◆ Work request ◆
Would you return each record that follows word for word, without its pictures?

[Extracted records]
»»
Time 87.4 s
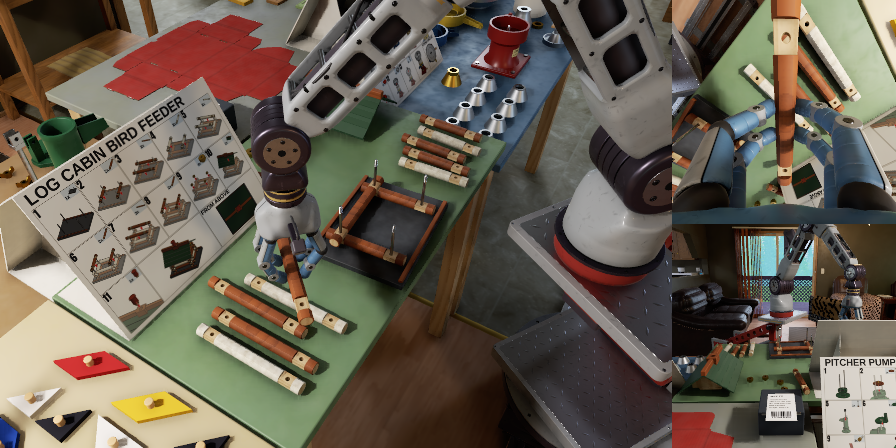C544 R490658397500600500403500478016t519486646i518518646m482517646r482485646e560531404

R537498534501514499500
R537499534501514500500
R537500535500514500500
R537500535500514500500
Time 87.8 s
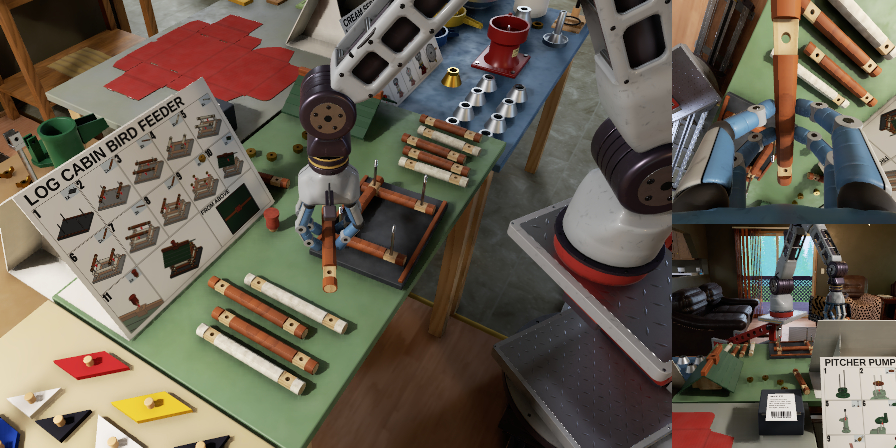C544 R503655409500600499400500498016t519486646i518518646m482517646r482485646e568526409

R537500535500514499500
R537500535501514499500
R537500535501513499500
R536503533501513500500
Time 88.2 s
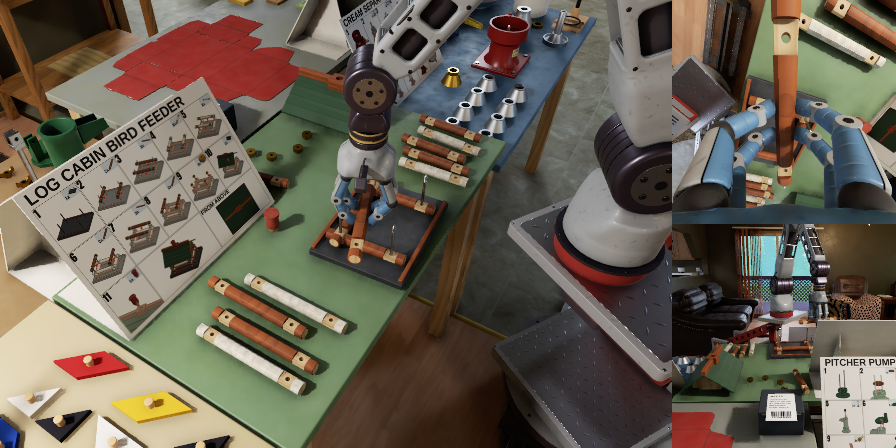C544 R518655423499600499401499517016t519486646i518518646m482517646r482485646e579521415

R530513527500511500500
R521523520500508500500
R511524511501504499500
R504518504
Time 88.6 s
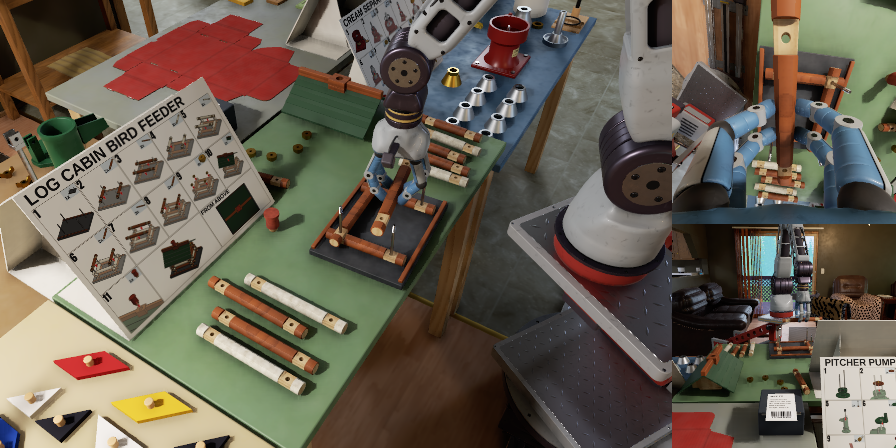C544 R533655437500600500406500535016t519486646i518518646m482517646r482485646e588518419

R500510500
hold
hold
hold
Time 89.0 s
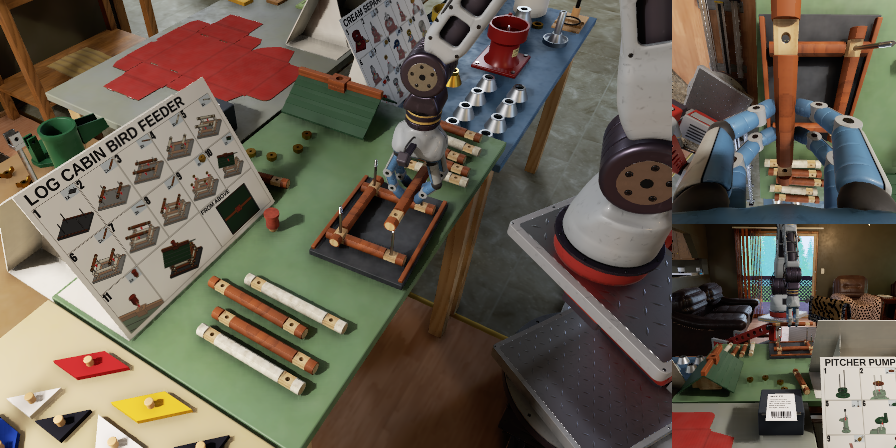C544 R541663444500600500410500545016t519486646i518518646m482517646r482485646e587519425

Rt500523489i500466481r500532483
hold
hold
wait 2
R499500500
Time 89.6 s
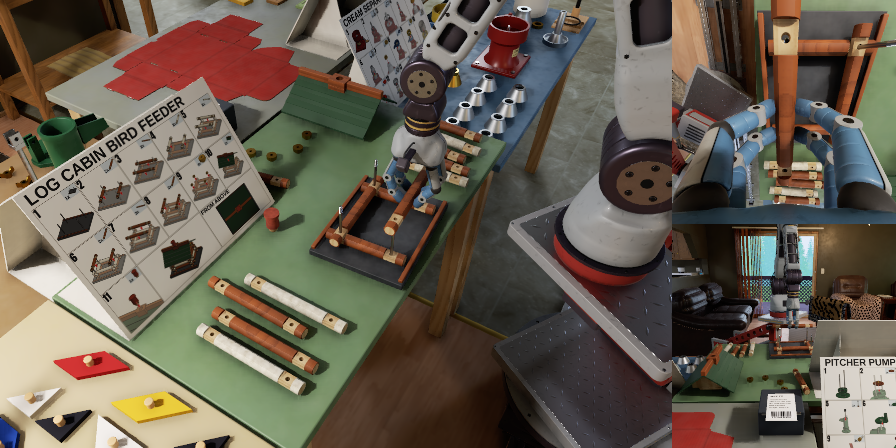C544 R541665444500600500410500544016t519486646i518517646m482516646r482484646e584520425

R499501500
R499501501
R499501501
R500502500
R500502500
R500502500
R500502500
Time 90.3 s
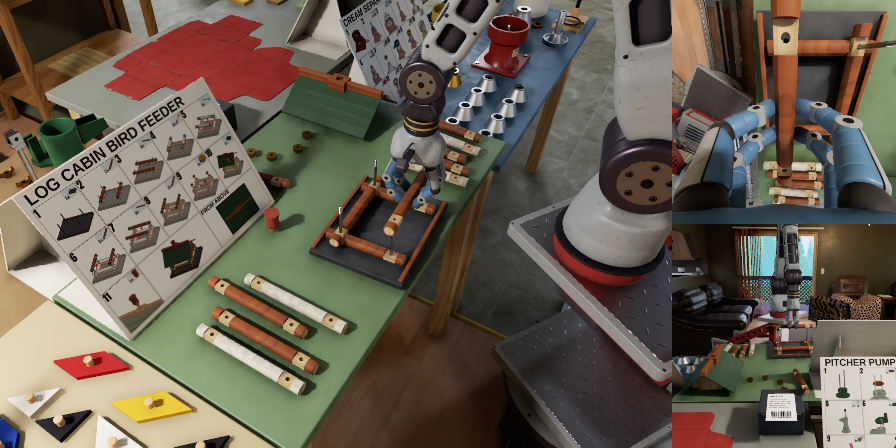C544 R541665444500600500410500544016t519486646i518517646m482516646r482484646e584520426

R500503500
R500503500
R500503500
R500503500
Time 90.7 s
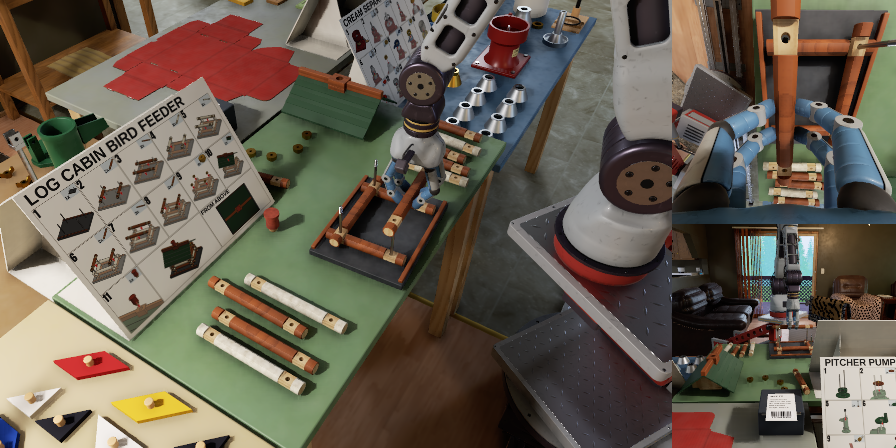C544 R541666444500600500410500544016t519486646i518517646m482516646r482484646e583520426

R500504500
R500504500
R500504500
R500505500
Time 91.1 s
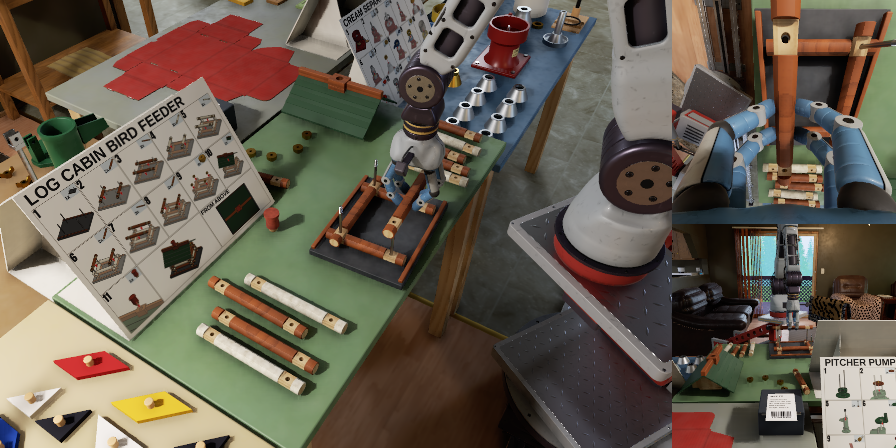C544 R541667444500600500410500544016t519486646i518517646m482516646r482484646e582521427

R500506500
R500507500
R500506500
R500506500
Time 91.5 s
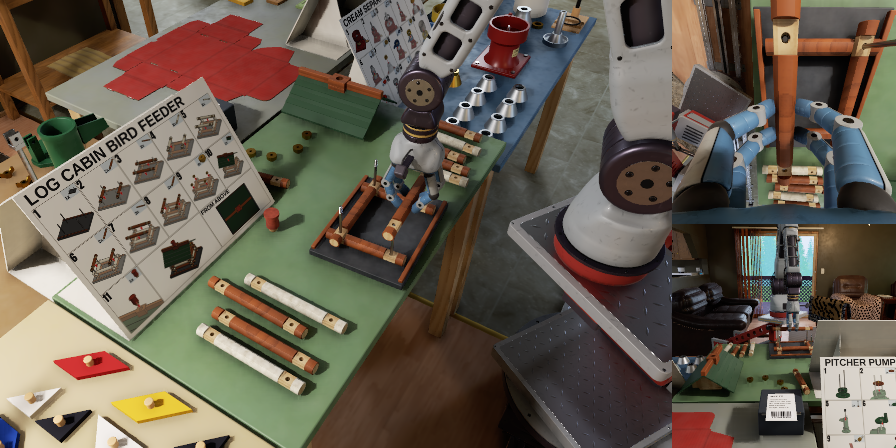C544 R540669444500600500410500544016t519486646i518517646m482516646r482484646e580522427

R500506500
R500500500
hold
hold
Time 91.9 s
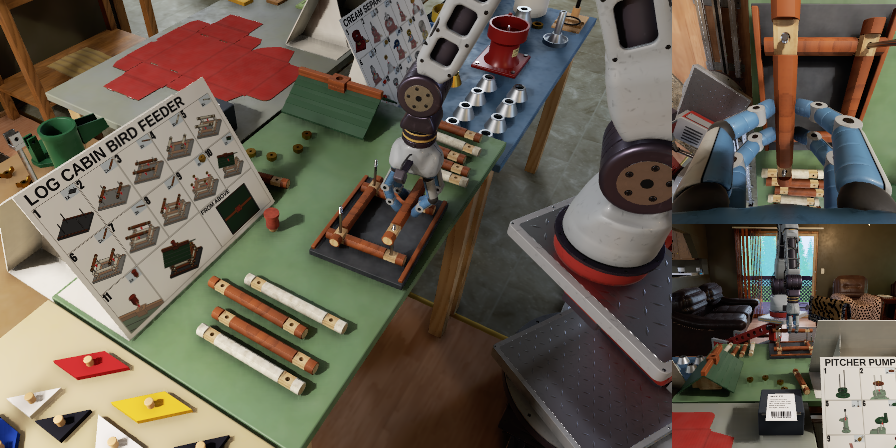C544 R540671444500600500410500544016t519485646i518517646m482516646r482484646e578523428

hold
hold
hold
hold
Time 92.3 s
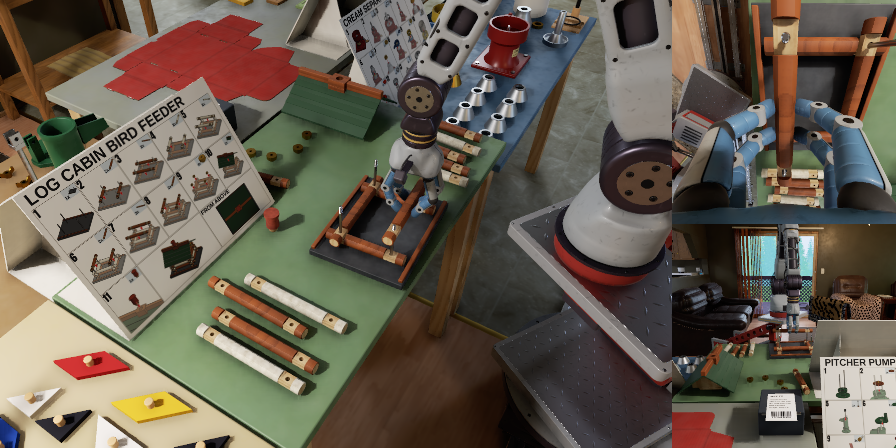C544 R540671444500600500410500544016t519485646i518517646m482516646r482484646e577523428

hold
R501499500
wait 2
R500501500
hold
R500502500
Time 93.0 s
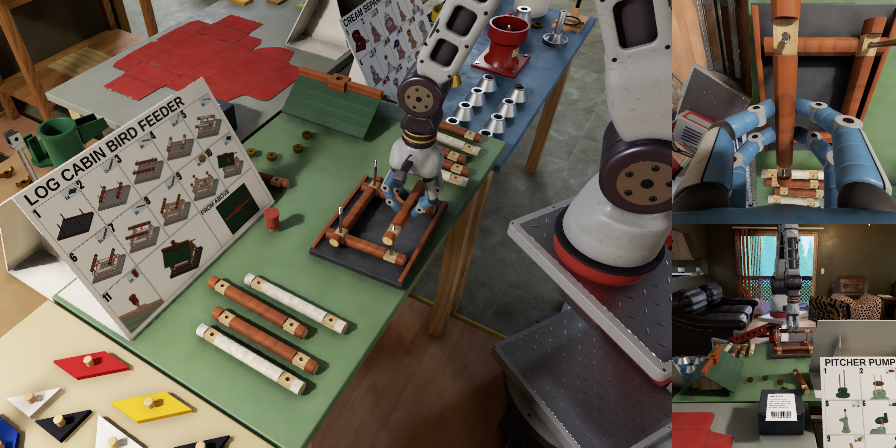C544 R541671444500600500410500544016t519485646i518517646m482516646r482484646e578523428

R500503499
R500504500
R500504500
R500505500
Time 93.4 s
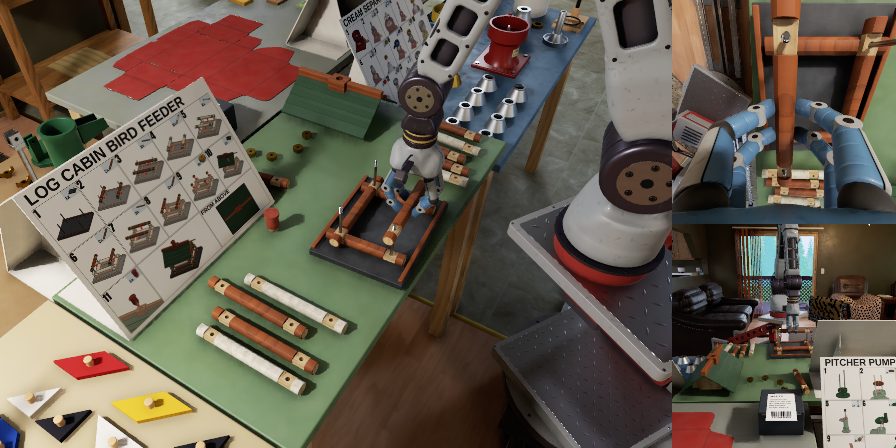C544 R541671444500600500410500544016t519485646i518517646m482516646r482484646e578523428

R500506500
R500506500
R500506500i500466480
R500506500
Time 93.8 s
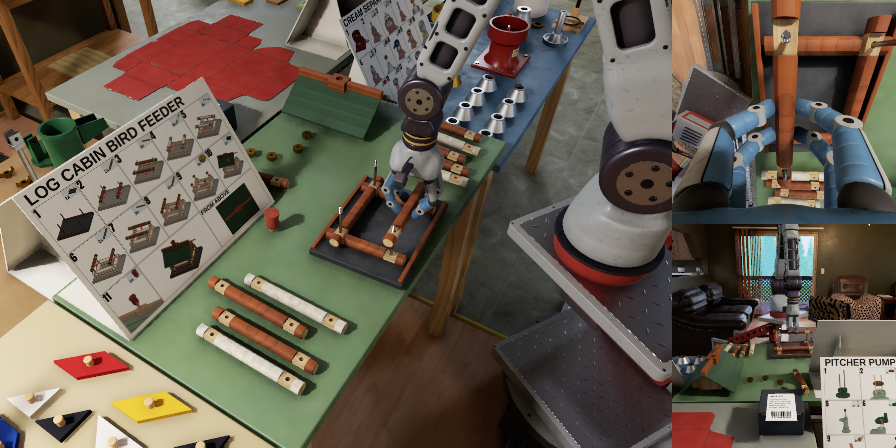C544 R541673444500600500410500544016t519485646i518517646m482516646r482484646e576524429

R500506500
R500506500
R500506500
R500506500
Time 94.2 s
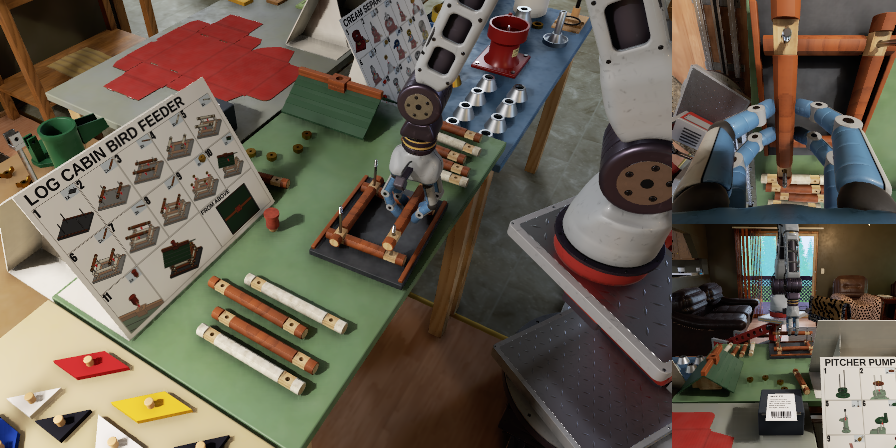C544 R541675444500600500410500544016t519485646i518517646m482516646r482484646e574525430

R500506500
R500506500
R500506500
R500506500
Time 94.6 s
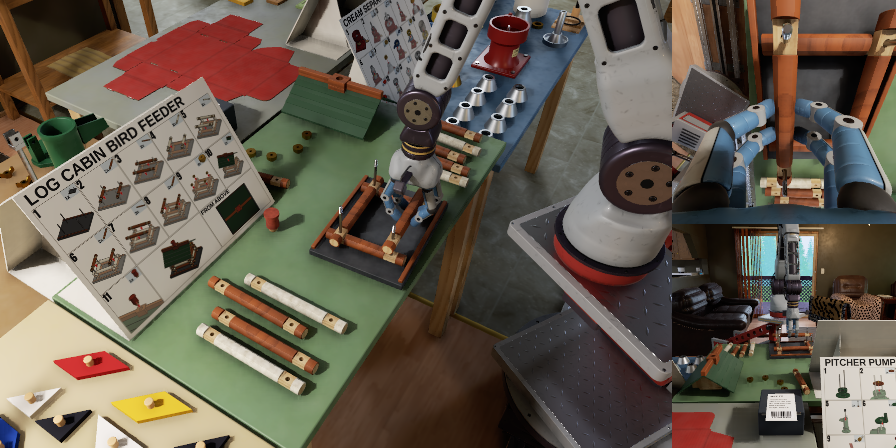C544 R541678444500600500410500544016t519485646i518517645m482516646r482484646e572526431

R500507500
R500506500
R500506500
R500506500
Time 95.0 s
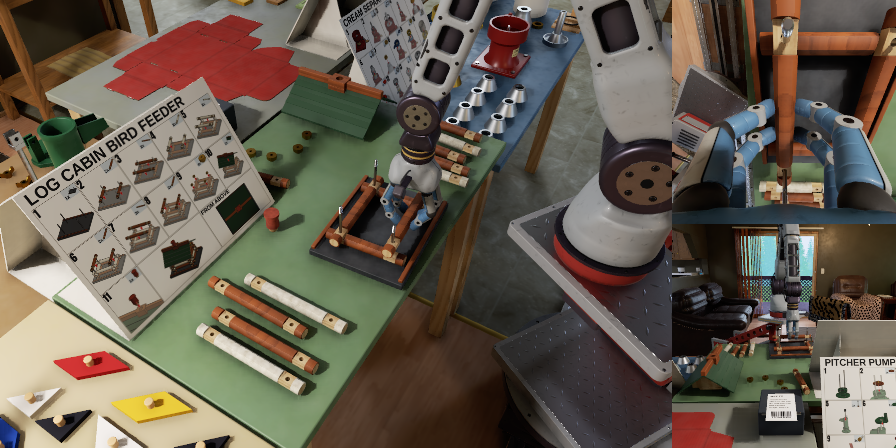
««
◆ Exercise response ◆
Time 87.4 s
C544 R490658397500600500403500478016t519486646i518518646m482517646r482485646e560531404

R537498534501514499500
R537499534501514500500
R537500535500514500500
R537500535500514500500
Time 87.8 s
C544 R503655409500600499400500498016t519486646i518518646m482517646r482485646e568526409

R537500535500514499500
R537500535501514499500
R537500535501513499500
R536503533501513500500
Time 88.2 s
C544 R518655423499600499401499517016t519486646i518518646m482517646r482485646e579521415

R530513527500511500500
R521523520500508500500
R511524511501504499500
R504518504
Time 88.6 s
C544 R533655437500600500406500535016t519486646i518518646m482517646r482485646e588518419

R500510500
hold
hold
hold
Time 89.0 s
C544 R541663444500600500410500545016t519486646i518518646m482517646r482485646e587519425

Rt500523489i500466481r500532483
hold
hold
wait 2
R499500500
Time 89.6 s
C544 R541665444500600500410500544016t519486646i518517646m482516646r482484646e584520425

R499501500
R499501501
R499501501
R500502500
R500502500
R500502500
R500502500
Time 90.3 s
C544 R541665444500600500410500544016t519486646i518517646m482516646r482484646e584520426

R500503500
R500503500
R500503500
R500503500
Time 90.7 s
C544 R541666444500600500410500544016t519486646i518517646m482516646r482484646e583520426

R500504500
R500504500
R500504500
R500505500
Time 91.1 s
C544 R541667444500600500410500544016t519486646i518517646m482516646r482484646e582521427

R500506500
R500507500
R500506500
R500506500
Time 91.5 s
C544 R540669444500600500410500544016t519486646i518517646m482516646r482484646e580522427

R500506500
R500500500
hold
hold
Time 91.9 s
C544 R540671444500600500410500544016t519485646i518517646m482516646r482484646e578523428

hold
hold
hold
hold
Time 92.3 s
C544 R540671444500600500410500544016t519485646i518517646m482516646r482484646e577523428

hold
R501499500
wait 2
R500501500
hold
R500502500
Time 93.0 s
C544 R541671444500600500410500544016t519485646i518517646m482516646r482484646e578523428

R500503499
R500504500
R500504500
R500505500
Time 93.4 s
C544 R541671444500600500410500544016t519485646i518517646m482516646r482484646e578523428

R500506500
R500506500
R500506500i500466480
R500506500
Time 93.8 s
C544 R541673444500600500410500544016t519485646i518517646m482516646r482484646e576524429

R500506500
R500506500
R500506500
R500506500
Time 94.2 s
C544 R541675444500600500410500544016t519485646i518517646m482516646r482484646e574525430

R500506500
R500506500
R500506500
R500506500
Time 94.6 s
C544 R541678444500600500410500544016t519485646i518517645m482516646r482484646e572526431

R500507500
R500506500
R500506500
R500506500
Time 95.0 s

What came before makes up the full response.